Bromium Labs says it bypassed protections in Microsoft's EMET
February 25, 2014 by Nancy Owano
Good news: Microsoft's Enhanced Mitigation Experience Toolkit (EMET) is, as its title suggests, an anti-exploit tool and a free download, provided by Microsoft, to enhance the security of an endpoint PC. Bromium Labs news: Its research team bypassed all protections.
Bromium studied EMET 4.0 and 4.1. The Cupertino, California-based security company presented its findings Monday in the Bromium Labs blog and in a technical whitepaper, "Bypassing EMET 4.1." In deciding to take up EMET, Jared DeMott, security researcher and author of the paper, noted how good EMET was at stopping pre-existing memory corruption attacks, a type of exploit, but "we wondered: is it possible for a slightly more technical attacker to bypass the protections offered in EMET?"
They found ways to bypass all EMET protections. They said they used a typical modern computer, and focused on "32-bit userland processes running on 64-bit Windows 7." They said they successfully bypassed EMET's protections in example code and with a real-world browser exploit. A conclusion that the tool would not be effective against determined attackers needs to place an accent on the word determined. DeMott wrote in the paper that, "as seen in our research, deploying EMET does mean attackers have to work a little bit harder; payloads need to be customized, and EMET bypass research needs to be conducted." In gaining perspective, DeMott added, "The question really is not can EMET be bypassed. Rather, does EMET sufficiently raise the cost of exploitation? The answer to that is likely dependent upon the value of the data being protected."

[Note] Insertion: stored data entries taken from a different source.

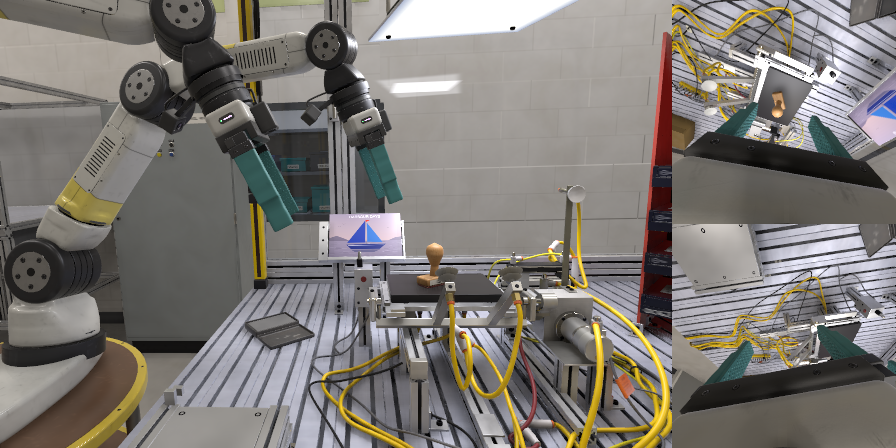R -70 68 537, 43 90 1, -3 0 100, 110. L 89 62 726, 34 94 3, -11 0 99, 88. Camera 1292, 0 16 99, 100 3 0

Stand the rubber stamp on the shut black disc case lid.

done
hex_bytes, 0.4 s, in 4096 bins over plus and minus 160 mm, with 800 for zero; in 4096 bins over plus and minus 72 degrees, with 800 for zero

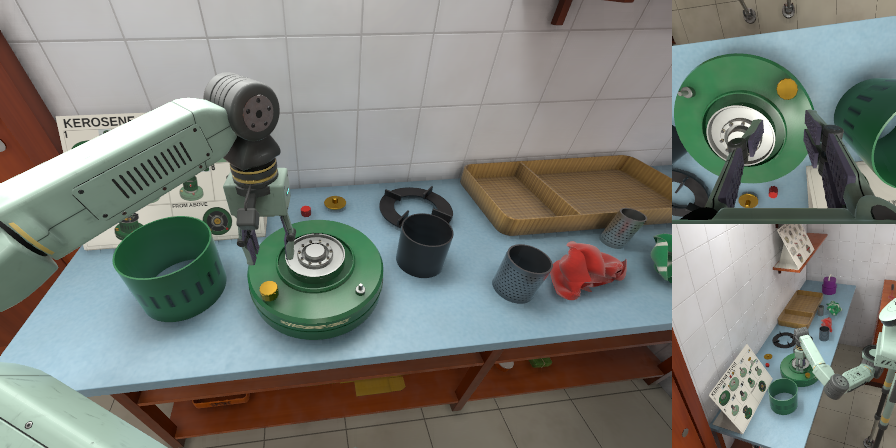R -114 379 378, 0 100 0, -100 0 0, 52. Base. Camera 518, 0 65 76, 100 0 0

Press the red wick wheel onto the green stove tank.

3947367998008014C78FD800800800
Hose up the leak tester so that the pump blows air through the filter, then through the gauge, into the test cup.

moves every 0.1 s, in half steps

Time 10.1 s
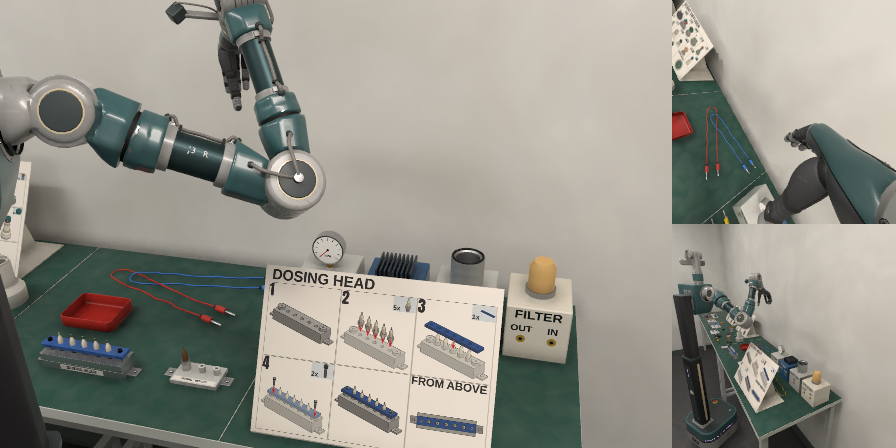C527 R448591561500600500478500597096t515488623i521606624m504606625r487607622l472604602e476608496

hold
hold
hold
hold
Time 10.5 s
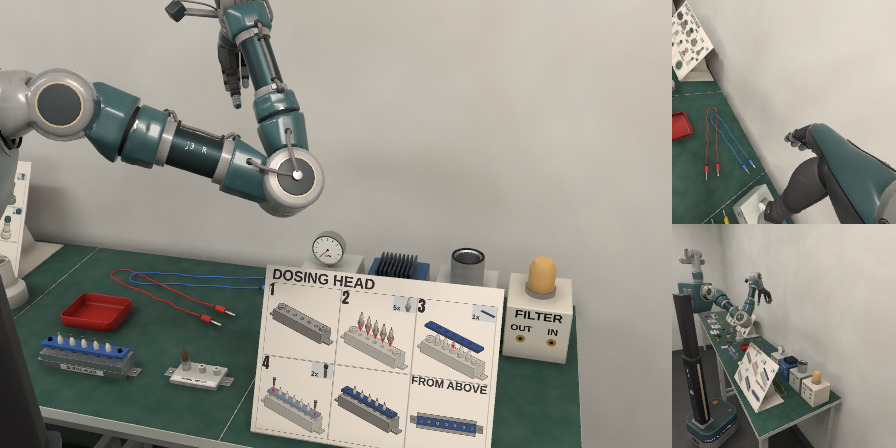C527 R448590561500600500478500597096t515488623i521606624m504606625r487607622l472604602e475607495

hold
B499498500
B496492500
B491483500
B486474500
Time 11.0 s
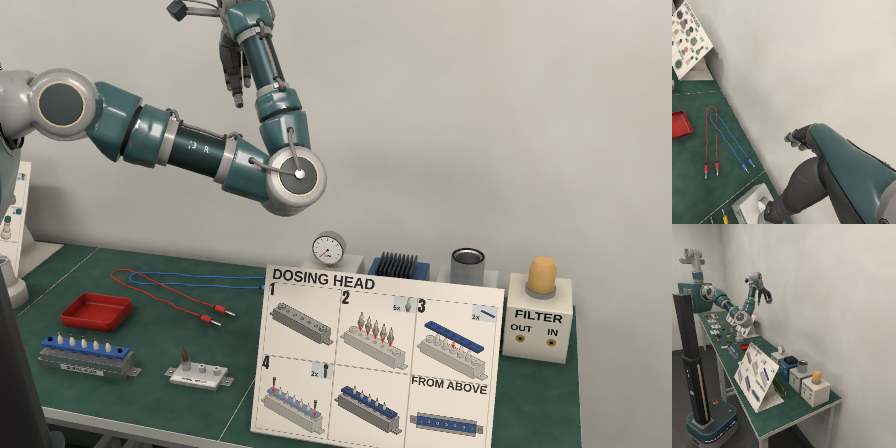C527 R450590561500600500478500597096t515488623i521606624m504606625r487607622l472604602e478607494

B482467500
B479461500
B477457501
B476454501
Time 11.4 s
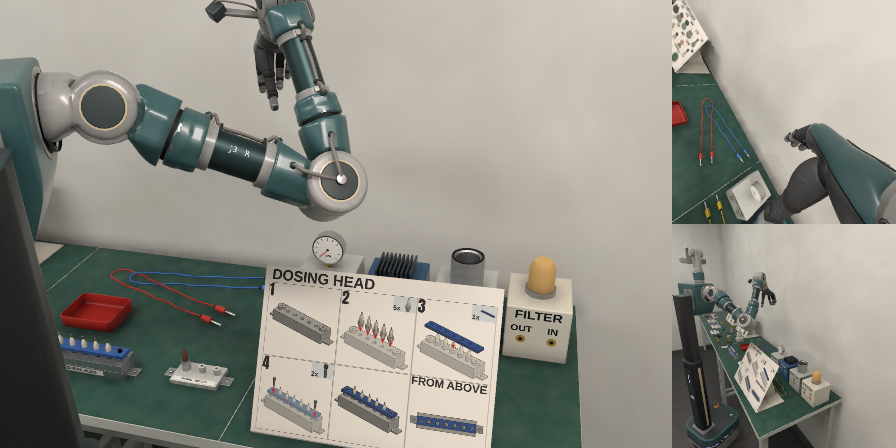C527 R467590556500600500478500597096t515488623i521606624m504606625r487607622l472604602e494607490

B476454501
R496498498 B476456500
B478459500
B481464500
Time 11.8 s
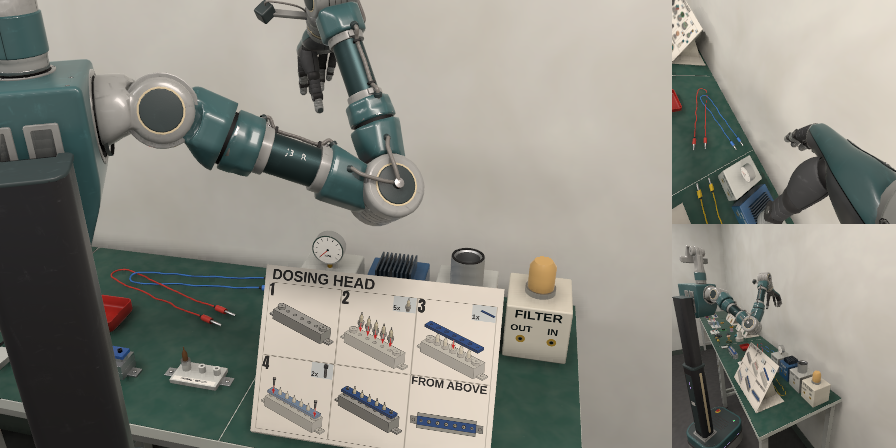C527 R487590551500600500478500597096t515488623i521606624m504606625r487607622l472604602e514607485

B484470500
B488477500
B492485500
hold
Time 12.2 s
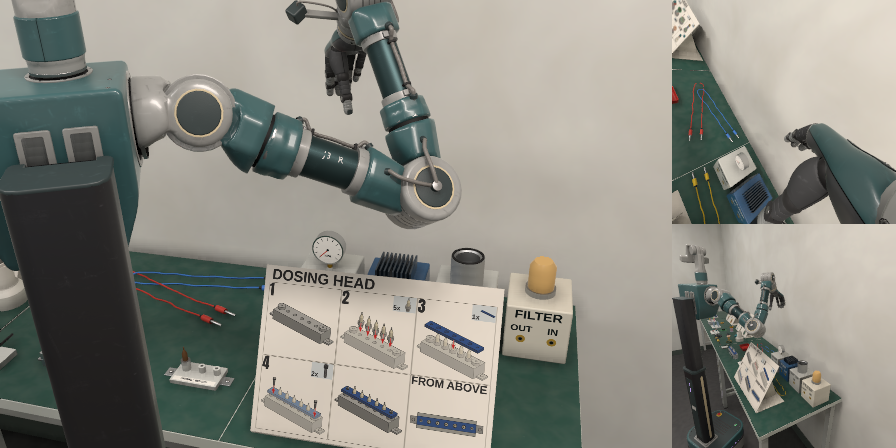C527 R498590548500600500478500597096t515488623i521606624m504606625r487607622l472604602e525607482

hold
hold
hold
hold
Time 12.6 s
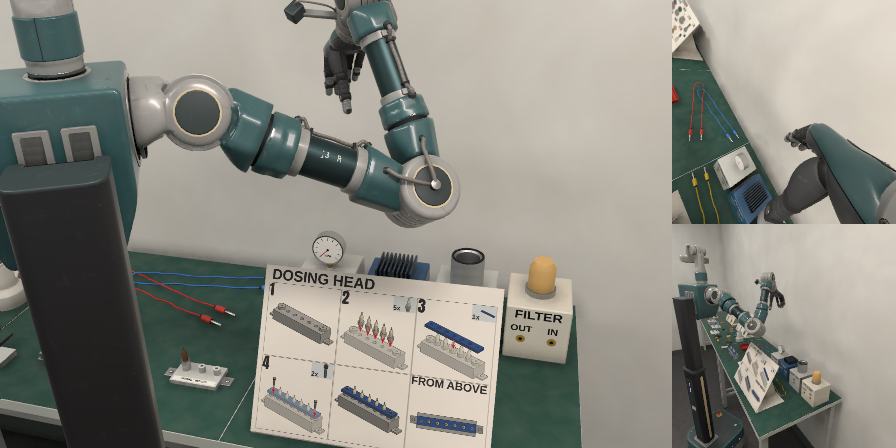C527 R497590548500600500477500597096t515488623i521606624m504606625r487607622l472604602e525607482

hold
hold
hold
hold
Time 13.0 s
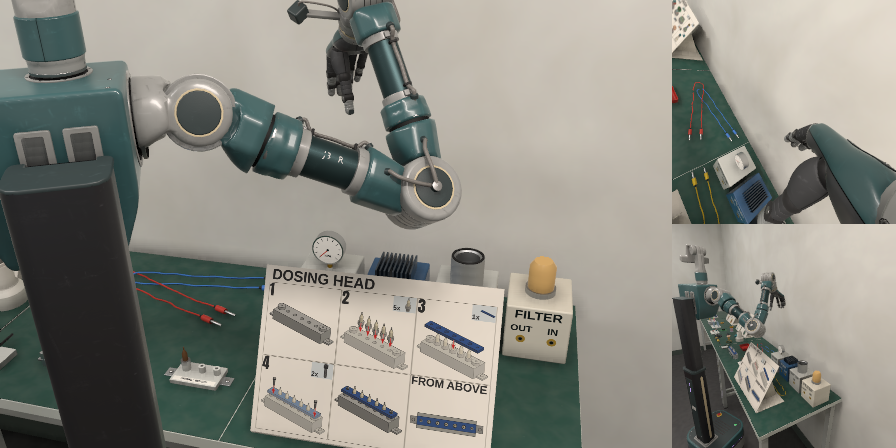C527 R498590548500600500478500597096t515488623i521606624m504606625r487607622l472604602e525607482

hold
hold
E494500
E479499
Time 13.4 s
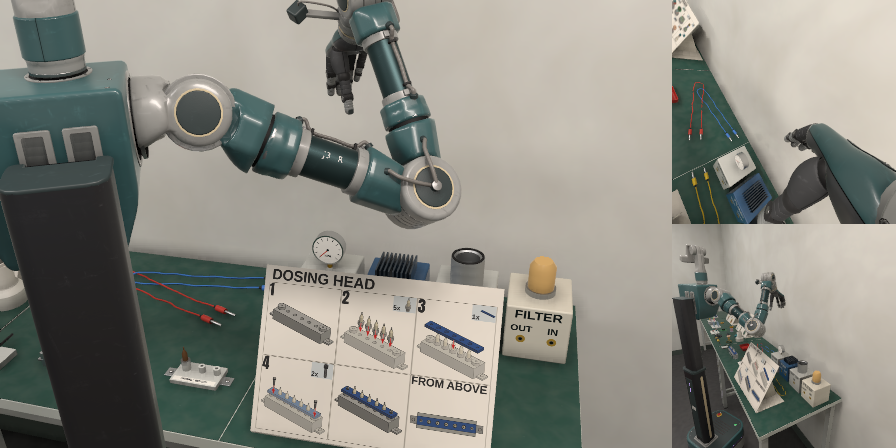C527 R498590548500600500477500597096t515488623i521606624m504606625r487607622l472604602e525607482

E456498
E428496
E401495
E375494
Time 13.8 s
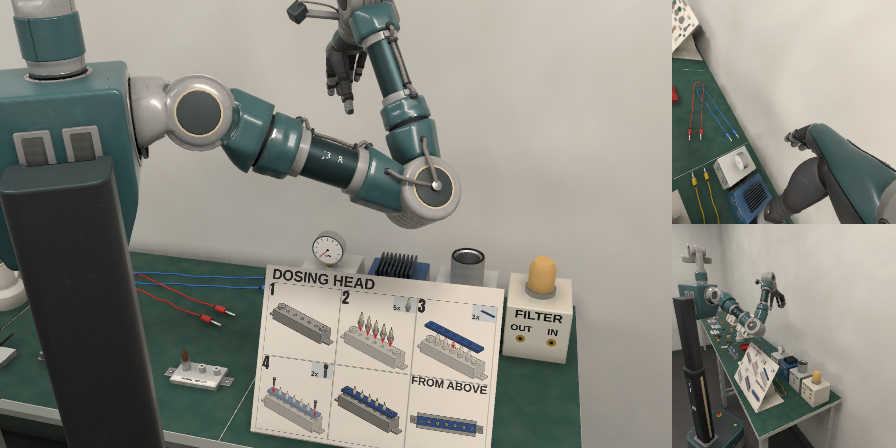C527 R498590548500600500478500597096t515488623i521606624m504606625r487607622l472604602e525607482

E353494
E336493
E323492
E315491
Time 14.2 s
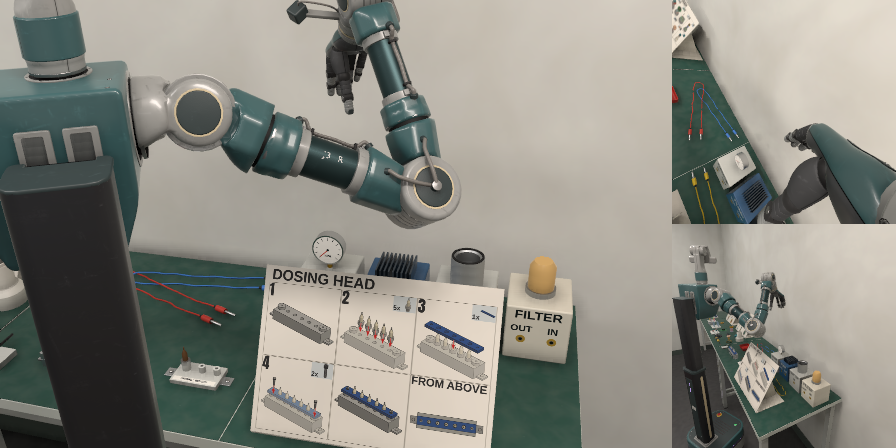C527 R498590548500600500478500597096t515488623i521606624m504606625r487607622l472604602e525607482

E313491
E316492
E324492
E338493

The whitepaper was provided to Microsoft before speaking about the research findings publicly, according to DeMott. Meanwhile, Microsoft on Tuesday issued news and offer of download of its EMET 5.0 Technical Preview. The announcement from the "EMET team" said, "Today, we are thrilled to announce a preview release of the next version of the Enhanced Mitigation Experience Toolkit, better known as EMET." The Technical Preview, said Microsoft, introduces new features and enhancements expected to be components of the final EMET 5.0 release.
"We are releasing this technical preview to gather customer feedback about the new features and enhancements. Your feedback will affect the final EMET 5.0 technical implementation." The new features are the Attack Surface Reduction (ASR) and the Export Address Table Filtering Plus (EAF+).
Microsoft included Bromium Labs in its acknowledgments. "We'd like to thank Spencer J. McIntyre from SecureState, Jared DeMott from Bromium Labs, along with Peleus Uhley and Ashutosh Mehra from the Adobe Security team for their collaboration on the EMET 5.0 Technical Preview."